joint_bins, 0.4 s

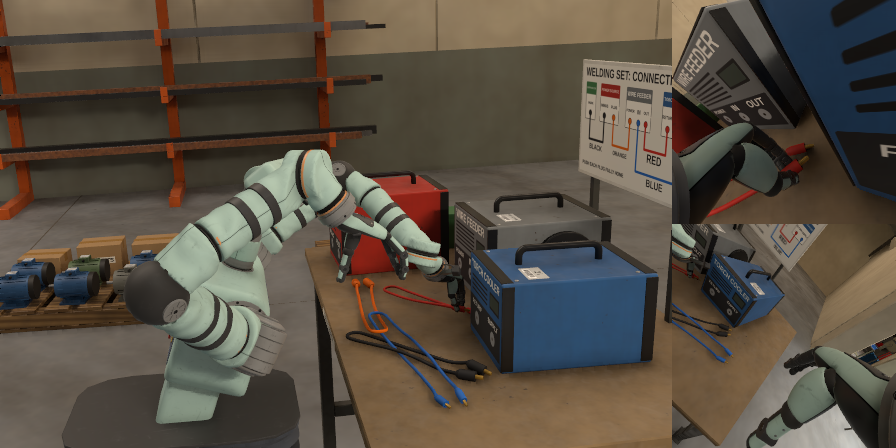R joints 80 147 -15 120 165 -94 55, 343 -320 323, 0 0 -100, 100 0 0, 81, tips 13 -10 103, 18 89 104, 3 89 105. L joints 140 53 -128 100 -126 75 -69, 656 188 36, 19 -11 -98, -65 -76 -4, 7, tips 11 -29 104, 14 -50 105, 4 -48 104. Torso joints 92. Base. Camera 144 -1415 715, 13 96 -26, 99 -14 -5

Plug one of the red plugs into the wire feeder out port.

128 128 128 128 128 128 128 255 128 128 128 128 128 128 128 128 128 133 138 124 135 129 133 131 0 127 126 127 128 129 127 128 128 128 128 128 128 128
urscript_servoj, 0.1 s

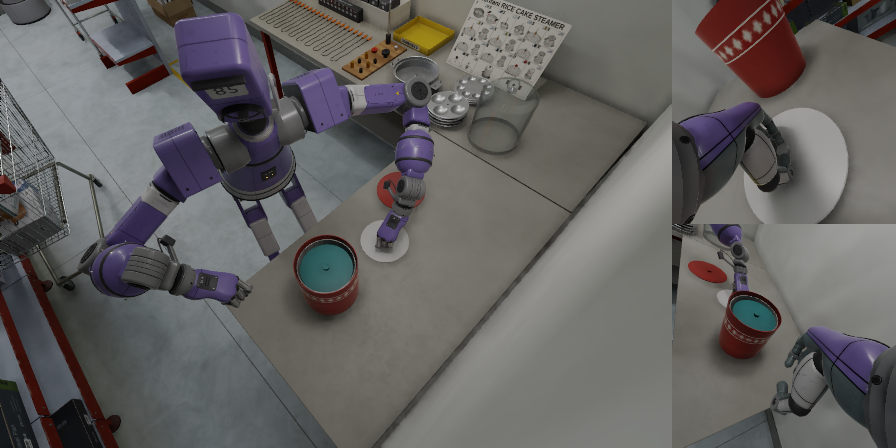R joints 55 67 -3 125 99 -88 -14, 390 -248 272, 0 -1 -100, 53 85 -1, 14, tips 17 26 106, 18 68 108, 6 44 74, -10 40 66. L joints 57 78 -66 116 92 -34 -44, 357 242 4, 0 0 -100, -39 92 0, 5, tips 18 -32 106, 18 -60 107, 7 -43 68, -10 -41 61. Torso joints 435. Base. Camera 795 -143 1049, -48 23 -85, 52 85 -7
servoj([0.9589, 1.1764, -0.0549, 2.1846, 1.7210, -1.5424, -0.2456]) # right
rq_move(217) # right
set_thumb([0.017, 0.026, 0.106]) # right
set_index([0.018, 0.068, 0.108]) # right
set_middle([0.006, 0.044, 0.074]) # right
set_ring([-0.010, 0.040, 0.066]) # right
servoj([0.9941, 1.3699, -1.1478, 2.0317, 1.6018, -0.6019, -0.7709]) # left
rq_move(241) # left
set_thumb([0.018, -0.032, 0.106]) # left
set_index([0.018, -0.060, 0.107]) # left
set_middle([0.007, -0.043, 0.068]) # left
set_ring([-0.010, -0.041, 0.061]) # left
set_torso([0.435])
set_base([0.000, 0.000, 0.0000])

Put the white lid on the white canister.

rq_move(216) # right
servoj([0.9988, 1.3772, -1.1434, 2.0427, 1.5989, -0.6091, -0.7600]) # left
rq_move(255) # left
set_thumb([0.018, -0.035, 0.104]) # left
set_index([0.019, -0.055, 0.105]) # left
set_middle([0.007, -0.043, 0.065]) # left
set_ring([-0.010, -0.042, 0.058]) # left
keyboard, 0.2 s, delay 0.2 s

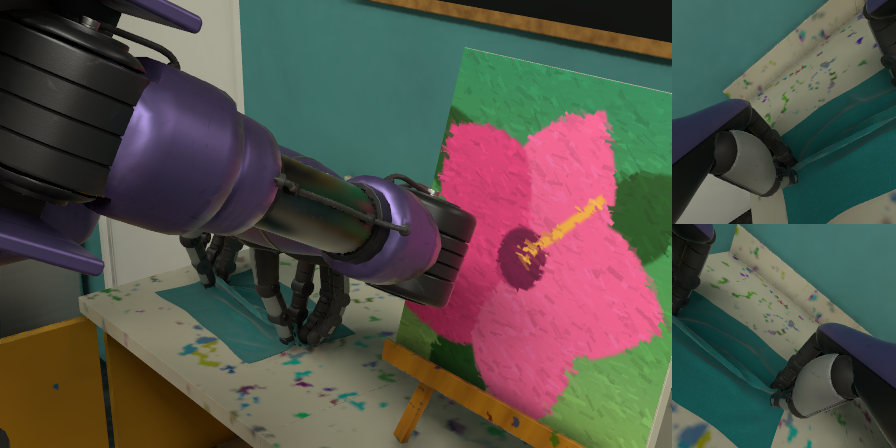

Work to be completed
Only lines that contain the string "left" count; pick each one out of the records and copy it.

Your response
servoj([0.9941, 1.3699, -1.1478, 2.0317, 1.6018, -0.6019, -0.7709]) # left
rq_move(241) # left
set_thumb([0.018, -0.032, 0.106]) # left
set_index([0.018, -0.060, 0.107]) # left
set_middle([0.007, -0.043, 0.068]) # left
set_ring([-0.010, -0.041, 0.061]) # left
servoj([0.9988, 1.3772, -1.1434, 2.0427, 1.5989, -0.6091, -0.7600]) # left
rq_move(255) # left
set_thumb([0.018, -0.035, 0.104]) # left
set_index([0.019, -0.055, 0.105]) # left
set_middle([0.007, -0.043, 0.065]) # left
set_ring([-0.010, -0.042, 0.058]) # left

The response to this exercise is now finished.